Labor’s Role in the Obama Era: A Comment
Labor’s Role in the Obama Era: A Comment
Dubofsky Responds to Lichtenstein
The following is a response to Nelson Lichtenstein’s June 7 web article, “Labor’s Role in the Obama Era: A Troublesome and Unreliable Ally?” Click here to read Nelson Lichtenstein’s reply.
FOR NEARLY forty years now the labor movement in the United States has been on the defensive and in decline. But for a brief moment, it appeared that the election of Barack Obama might offer labor an opportunity to revive. That moment seems to have come and gone. To recapture it, my good friend and colleague, Nelson Lichtenstein, offers labor leaders lessons from history about how to build a stronger movement.
Lichtenstein draws his primary lessons from the 1930s and 1960s. To prove that he is a realist and not a dreamer who romanticizes an unrepeatable past, Lichtenstein cites Mark Twain’s aphorism, that “History never repeats itself, but sometimes it rhymes.” To which I would add, it offers no hard and fast truths.
The primary lesson that Lichtenstein derives from the past is that labor and its friends must act as “difficult and demanding allies of our president.” According to Lichtenstein, that is precisely what labor and its allies did during the 1930s and 1960s. Labor and civil rights movements, he claims, “achieved their greatest influence when the Democratic administrations in power perceived the leadership of these social movements as troublesome, unreliable, and unpredictable…” Moreover, he adds that Franklin D. Roosevelt’s White House advisers worried constantly about John L. Lewis, Phillip Murray, and Walter Reuther “going off the reservation.”
I have read and used the same White House files that Lichtenstein cites, but I draw quite different lessons from them. Between 1934 and 1936, when Lewis and other labor leaders provided the president and the Democratic Party with their firmest support, the president, his party, and the unions made their greatest gains.

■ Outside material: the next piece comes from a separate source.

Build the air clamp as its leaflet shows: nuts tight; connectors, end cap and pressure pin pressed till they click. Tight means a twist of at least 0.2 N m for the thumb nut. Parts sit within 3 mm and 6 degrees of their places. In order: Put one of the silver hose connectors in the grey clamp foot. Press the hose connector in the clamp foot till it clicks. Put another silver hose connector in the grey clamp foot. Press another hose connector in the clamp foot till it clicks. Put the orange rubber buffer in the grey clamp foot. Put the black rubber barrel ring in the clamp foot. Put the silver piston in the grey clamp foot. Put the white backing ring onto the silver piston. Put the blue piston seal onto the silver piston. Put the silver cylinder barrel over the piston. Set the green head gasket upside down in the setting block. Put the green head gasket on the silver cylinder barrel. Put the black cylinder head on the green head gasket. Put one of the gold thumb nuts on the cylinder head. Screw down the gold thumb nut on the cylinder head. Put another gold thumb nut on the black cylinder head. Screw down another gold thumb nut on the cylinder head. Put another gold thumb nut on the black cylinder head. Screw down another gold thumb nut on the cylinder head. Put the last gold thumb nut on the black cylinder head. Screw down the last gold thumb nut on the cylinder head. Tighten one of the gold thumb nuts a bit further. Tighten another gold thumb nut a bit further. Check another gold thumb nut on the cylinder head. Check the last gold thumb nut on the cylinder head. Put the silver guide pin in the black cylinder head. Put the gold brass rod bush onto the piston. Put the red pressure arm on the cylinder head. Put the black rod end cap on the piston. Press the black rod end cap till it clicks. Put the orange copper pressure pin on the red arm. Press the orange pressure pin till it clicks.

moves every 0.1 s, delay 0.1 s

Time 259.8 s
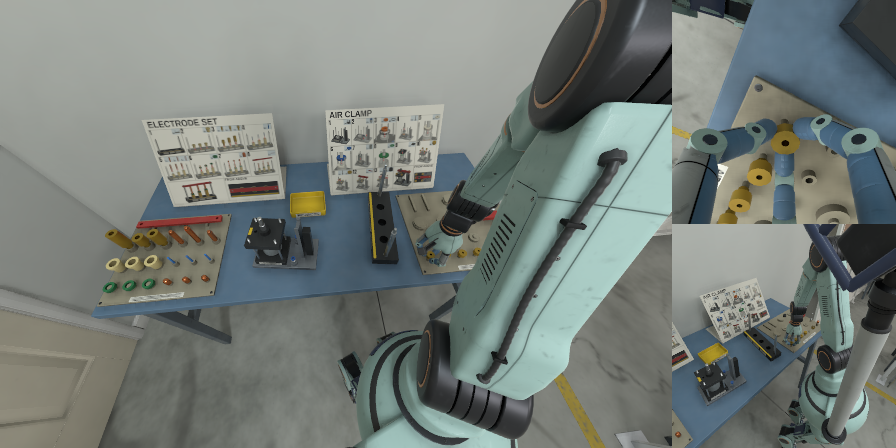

Union success resulted as much from White House support as from worker militancy and turbulent and contentious strikes.
Such success not only generated growing opposition to Roosevelt from the usual right-wing suspects identified by Lichtenstein, but also created enormous disquiet among elements within the Democratic electoral coalition. In the aftermath of the great Flint sit-down strike and a wave of others that culminated in the violent Little Steel Strike of 1937, Roosevelt’s political advisers warned him that labor militancy, including worker infringements on property rights, were turning many voters and even more moderate union members against the administration. They advised the president that labor’s militant and more radical factions had no alternative to the Democrats, and that it was time to assuage the unease of those made uncomfortable by labor militancy. Hence when Lewis appealed to Roosevelt for support in the course of the Little Steel Strike, the president responded by declaring “a plague on both your houses,” big capital and big labor.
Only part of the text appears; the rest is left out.